オージェ崩壊できない原子にレーザーを加えることによって、オージェ崩壊させる。レーザー強度と到着時刻によって、何時、どの程度崩壊させるかを制御できる(図に示した崩壊率の計算がGPU(Tesla C2050)で半日ぐらいかかるが、分子・クラスターの場合は計算量が100倍以上になってしまう)。

期待される成果

数値計算で、短時間に(フェト秒、及びアト秒の範囲)動的な過程に対して有効な制御方法を見つけることが期待される。


オージェ崩壊率とレーザー強度の関係。実測計算速度270 Gflops /GPU [ Phys. Rev. Lett. 106 (2011) 053002.]

5.生命分野

生命計算科学フロンティアの新展開

 

6.地球環境分野

次世代型大気大循環モデルNICAMのGPU化

Large Eddy Simulation(LES)のGPU化

3次元ノーマルモード展開のGPU化

期待される成果

LESモデルのGPU化によって、空間分解能10mでの計算が可能となる。

NICAMは物理過程の計算にGPUを用いることで、計算時間の大幅な短縮が期待される。
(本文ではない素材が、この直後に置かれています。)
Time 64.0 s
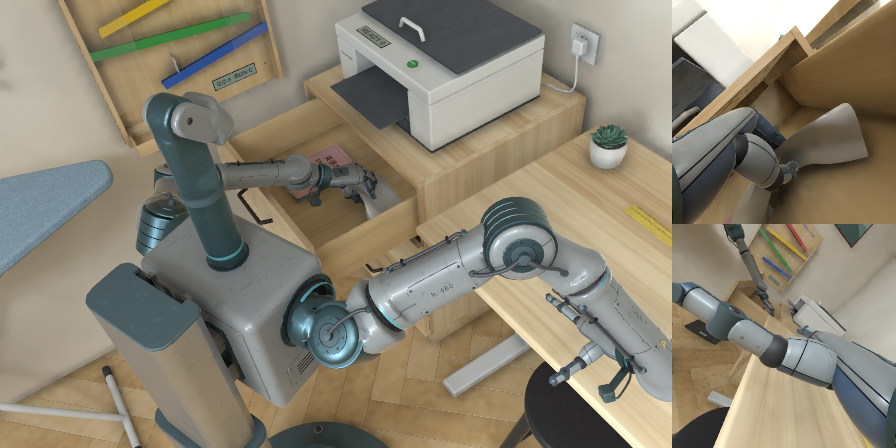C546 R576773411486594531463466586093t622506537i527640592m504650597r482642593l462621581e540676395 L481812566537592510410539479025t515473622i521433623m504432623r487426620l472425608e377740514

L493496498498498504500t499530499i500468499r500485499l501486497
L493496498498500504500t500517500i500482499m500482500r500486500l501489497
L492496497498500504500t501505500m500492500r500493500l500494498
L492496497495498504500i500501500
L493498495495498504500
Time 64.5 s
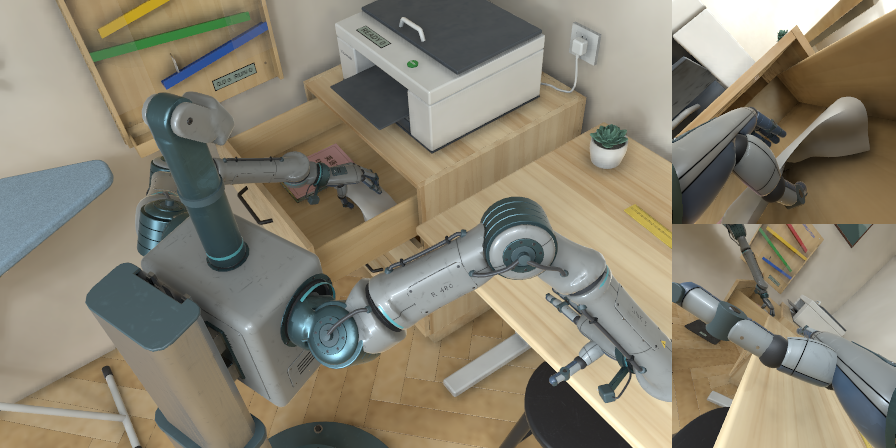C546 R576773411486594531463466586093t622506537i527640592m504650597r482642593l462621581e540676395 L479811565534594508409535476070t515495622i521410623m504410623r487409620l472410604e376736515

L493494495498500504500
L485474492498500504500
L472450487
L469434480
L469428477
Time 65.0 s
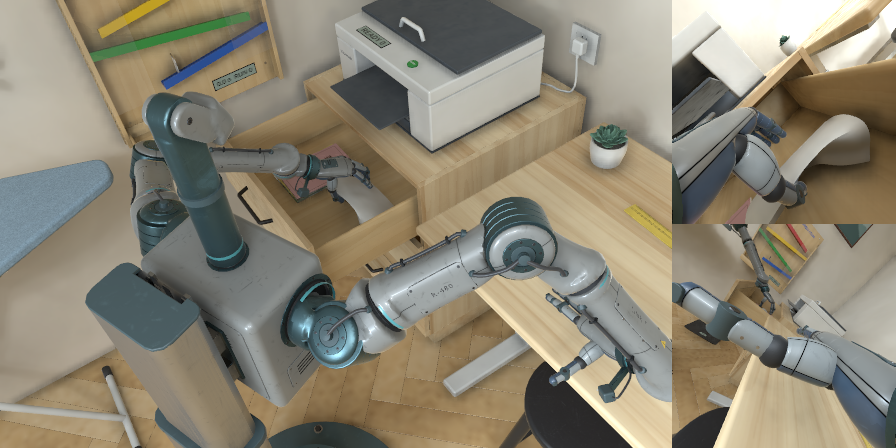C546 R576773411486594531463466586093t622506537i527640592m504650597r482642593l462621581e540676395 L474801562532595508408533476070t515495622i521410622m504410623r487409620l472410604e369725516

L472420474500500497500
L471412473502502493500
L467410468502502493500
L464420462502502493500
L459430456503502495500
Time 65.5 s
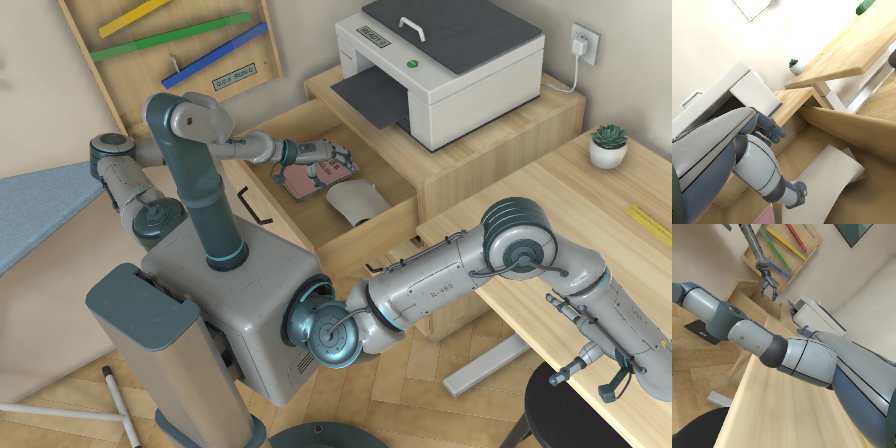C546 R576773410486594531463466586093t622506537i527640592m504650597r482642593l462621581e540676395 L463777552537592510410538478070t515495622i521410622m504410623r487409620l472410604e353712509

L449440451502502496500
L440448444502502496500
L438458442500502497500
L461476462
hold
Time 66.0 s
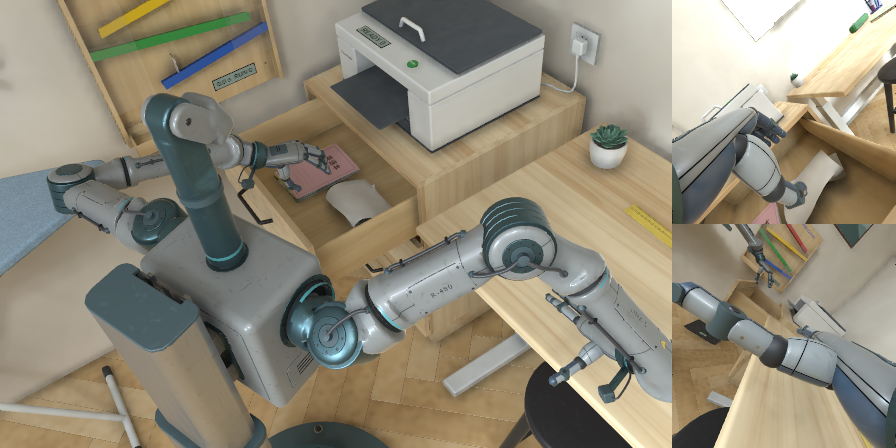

高解像度での大気大循環のエネルギー循環の計算が可能に。

GPU使用の有効性

一般的に格子点方の気象モデルはステンシル計算になるため、メモリーアクセスが比較的単純になるので、高いメモリバンド幅を持つGPUを使用することで、数倍から数十倍の高速化が期待される。


空間分解能50mの地形

7.データ基盤分野

GPGPUによる大規模データベースからの知識発見

目的と計画

大規模データベースからの知識発見(マイニング)を、GPUを用いて高速化

対象とするマイニングアルゴリズム

文書クラスタリング:PLSI (Probabilistic Latent Semantic Indexing)、LDA (Latent Dirichret Allocation)
(確率的)相関ルールマイニング

単体GPUの手法は一部確立済み

GPUクラス手向けにマルチGPU化を行う

期待される成果とブレイクスルー

数値計算、シミュレーション以外のGPUクラスターの応用を目指す。

計算機科学分野では、データマイニングのマルチGPU化の事例は少ない。

GPUクラスターの、大規模データ分析プラットフォームとしての利用を加速。

GPU使用の有効性

データやマイニングアルゴリズムによって適・不適あり。

CPUとGPUを適切に組合せることによって高い実行性能が期待される。

計算規模

少なくとも、単体GPUで実行が困難な規模のデータを想定。